Yanjin Bai scite author profile

Background Colon cancer is a common malignant tumor of the digestive tract, and its incidence is ranked third among gastrointestinal tumors. The present study aims to investigate the role of a novel circular RNA (circCSPP1) in colon cancer and its underlying molecular mechanisms. Methods Bioinformatics analysis and reverse transcription-quantitative PCR were used to detect the expression levels of circCSPP1 in colon cancer tissues and cell lines. The effects of circCSPP1 on the behavior of colon cancer cells were investigated using CCK-8, transwell and clonogenic assays. Bioinformatics analysis along with luciferase, fluorescence in situ hybridization and RNA pull-down assays were used to reveal the interaction between circCSPP1, microRNA (miR)-431, Rho associated coiled-coil containing protein kinase 1 (ROCK1) and zinc finger E-box binding homeobox 1 (ZEB1).
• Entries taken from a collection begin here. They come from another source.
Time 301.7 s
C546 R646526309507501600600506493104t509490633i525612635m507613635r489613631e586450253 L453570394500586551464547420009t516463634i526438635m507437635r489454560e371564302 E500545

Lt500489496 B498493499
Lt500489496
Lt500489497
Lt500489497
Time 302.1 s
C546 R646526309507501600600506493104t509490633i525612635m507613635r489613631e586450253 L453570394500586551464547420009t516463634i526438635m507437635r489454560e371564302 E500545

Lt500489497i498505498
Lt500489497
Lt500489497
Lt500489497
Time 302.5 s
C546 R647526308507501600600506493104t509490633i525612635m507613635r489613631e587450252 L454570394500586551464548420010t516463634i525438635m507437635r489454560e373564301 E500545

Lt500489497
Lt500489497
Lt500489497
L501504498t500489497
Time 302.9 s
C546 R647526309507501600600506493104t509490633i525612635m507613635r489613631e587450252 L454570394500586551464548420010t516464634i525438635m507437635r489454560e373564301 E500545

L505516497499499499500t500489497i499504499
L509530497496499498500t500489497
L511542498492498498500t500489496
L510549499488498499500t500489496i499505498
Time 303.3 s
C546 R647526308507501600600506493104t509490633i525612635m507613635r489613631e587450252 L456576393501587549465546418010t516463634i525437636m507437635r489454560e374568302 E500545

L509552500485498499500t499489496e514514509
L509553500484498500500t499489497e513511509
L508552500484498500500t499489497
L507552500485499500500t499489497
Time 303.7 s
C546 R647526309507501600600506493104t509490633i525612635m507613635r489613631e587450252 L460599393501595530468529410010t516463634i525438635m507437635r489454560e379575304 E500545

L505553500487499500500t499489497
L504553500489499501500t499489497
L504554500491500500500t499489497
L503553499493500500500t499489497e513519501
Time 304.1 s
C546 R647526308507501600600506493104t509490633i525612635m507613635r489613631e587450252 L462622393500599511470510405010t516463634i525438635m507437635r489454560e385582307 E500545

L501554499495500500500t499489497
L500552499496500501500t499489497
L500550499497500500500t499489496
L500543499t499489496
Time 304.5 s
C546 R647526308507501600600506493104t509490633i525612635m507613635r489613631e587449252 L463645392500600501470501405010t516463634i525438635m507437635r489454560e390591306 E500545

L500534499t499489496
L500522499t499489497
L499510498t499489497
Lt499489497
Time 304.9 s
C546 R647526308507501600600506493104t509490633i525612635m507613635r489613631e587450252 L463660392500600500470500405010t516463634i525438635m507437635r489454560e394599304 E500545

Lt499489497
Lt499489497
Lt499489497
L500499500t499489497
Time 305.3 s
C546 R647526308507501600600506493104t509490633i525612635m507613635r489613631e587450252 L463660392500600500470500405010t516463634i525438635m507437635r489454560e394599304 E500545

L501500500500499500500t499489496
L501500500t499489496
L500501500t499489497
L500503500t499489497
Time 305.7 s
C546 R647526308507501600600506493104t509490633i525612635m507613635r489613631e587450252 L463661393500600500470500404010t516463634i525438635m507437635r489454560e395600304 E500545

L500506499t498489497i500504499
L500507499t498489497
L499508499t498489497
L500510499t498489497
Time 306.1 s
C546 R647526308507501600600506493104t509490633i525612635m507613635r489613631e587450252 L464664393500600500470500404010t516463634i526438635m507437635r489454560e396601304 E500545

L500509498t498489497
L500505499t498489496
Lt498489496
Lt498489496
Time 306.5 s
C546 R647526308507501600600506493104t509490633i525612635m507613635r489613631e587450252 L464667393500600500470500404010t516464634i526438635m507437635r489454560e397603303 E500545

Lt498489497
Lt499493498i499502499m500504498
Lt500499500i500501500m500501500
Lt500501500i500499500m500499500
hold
Results It was found that circCSPP1 expression was significantly upregulated in colon cancer tissues and cell lines. Overexpression of circCSPP1 significantly promoted the proliferation, migration and invasion of colon cancer cells, whereas silencing of circCSPP1 exerted opposite effects. Mechanistically, circCSPP1 was found to bind with miR-431. In addition, ROCK1 and ZEB1 were identified as the target genes of miR-431. Rescue experiments further confirmed the interaction between circCSPP1, miR-431, ROCK1 and ZEB1. Moreover, circCSPP1 promoted the expression level of ROCK1, cyclin D1, cyclin-dependent kinase 4, ZEB1 and Snail, and lowered the E-cadherin expression level. Conclusion Taken together, the findings of the present study indicated that circCSPP1 may function as a competing endogenous RNA in the progression of colon cancer by regulating the miR-431/ROCK1 and miR-431/ZEB1 signaling axes.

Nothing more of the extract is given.